What is the value for providers in engaging with advisory groups who can help in these areas?
Bergloff: It's definitely helpful for operators — the advisory assessment process focuses on understanding the key drivers of expenses, drilling down on the relationships between maintenance demands and staffing needs. Advisory facilitates the achievement and sustainability of cost reduction through a highly disciplined, proactive use of lean project management process. The process includes the following:
- Project plan development: Partnering with key stakeholders in identifying tasks to achieve savings and measurable milestones.
- Implementation: Implementing the project plan, providing best practice resources (inclusive of interim leadership), and delivering expertise and hands-on support to achieve project goals.
- Measure: Measuring savings and quality and assisting in implementing corrective actions if discrepancies exist.
Hamilton: With our Indirect Spend advisory group, everyone on the team has at least 10-plus years of experience as an operator within acute care, and even to some extent within the non-acute space.
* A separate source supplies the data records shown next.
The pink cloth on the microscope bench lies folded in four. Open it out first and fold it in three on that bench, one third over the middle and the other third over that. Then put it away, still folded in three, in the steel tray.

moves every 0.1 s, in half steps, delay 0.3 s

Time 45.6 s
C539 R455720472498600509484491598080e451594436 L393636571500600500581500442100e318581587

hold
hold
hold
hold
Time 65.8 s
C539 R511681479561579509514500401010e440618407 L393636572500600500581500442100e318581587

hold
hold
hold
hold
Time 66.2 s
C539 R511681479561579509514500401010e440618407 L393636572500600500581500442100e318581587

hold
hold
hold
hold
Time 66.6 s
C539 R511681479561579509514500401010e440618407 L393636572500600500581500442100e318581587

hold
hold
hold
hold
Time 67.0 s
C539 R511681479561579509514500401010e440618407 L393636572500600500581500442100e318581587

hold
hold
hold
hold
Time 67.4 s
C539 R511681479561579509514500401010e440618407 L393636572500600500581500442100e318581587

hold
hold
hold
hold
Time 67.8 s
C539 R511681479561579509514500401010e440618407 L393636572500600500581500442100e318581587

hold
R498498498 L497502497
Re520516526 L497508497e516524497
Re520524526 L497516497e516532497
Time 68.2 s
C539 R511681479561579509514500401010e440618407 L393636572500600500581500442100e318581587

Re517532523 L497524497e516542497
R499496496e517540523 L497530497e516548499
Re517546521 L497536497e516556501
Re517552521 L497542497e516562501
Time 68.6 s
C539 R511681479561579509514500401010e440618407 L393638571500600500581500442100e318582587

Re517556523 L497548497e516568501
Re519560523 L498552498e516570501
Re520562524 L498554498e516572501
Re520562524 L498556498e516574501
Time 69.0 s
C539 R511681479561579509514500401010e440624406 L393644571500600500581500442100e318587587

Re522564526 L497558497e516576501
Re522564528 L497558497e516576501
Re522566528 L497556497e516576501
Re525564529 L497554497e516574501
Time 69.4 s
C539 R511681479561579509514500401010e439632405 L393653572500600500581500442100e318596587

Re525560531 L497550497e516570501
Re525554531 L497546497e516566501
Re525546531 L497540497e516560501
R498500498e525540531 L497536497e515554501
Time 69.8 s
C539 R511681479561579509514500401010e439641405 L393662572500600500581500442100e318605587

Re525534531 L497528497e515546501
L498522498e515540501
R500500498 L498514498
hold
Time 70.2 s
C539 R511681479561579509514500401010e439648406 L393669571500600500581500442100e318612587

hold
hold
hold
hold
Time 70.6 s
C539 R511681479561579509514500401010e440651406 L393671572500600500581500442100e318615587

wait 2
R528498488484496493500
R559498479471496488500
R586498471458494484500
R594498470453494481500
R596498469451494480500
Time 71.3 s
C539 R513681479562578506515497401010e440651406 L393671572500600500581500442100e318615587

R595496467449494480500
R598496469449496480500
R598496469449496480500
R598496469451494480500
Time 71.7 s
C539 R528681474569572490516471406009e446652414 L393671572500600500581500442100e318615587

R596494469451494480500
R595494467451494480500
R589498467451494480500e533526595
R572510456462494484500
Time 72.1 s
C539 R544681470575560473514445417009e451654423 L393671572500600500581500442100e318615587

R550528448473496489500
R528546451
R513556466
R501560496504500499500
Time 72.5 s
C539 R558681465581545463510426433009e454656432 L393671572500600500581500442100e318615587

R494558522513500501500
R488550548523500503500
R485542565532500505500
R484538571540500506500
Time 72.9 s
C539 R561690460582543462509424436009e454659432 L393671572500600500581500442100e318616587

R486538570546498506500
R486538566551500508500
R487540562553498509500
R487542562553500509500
So, we've probably seen just about everything related to the challenges in the market. It allows us to keep track of what the trends are in the marketplace from menu preferences to technological innovations to accounts payable tools. Providers don't always have time to really delve in and look for the latest and greatest ideas out there. So, advisory groups can help with that. The Vizient Food Council provides insight around the challenges faced in healthcare foodservice as well as solutions for managing budgets, addressing labor shortages, achieving high patient satisfaction, and supporting initiatives around sustainability and health equity.